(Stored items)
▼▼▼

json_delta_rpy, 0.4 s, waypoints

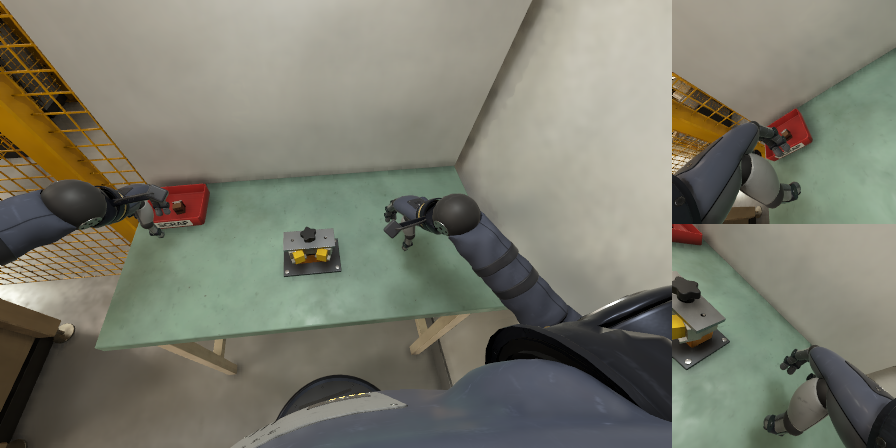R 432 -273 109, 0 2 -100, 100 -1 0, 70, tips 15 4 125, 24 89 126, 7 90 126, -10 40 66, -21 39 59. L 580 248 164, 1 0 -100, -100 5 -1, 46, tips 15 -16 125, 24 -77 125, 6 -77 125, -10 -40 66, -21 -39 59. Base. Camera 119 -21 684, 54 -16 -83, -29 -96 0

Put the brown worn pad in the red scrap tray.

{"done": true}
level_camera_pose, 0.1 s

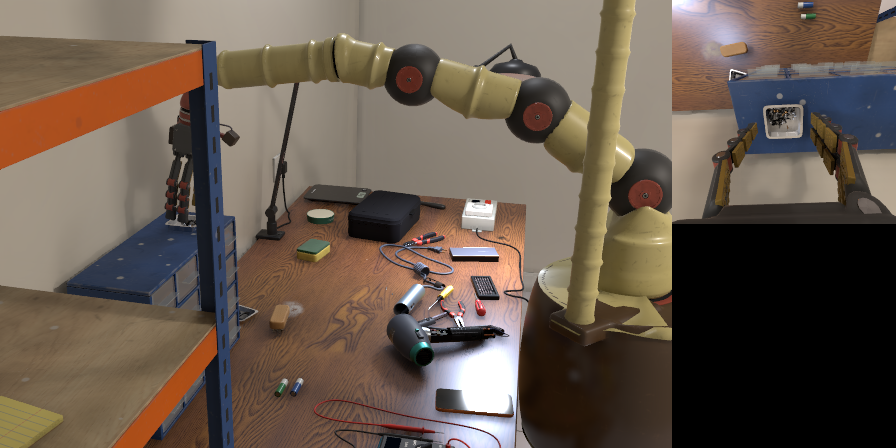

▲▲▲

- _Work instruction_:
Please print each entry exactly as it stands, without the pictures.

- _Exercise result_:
json_delta_rpy, 0.4 s, waypoints

R 432 -273 109, 0 2 -100, 100 -1 0, 70, tips 15 4 125, 24 89 126, 7 90 126, -10 40 66, -21 39 59. L 580 248 164, 1 0 -100, -100 5 -1, 46, tips 15 -16 125, 24 -77 125, 6 -77 125, -10 -40 66, -21 -39 59. Base. Camera 119 -21 684, 54 -16 -83, -29 -96 0

Put the brown worn pad in the red scrap tray.

{"done": true}
level_camera_pose, 0.1 s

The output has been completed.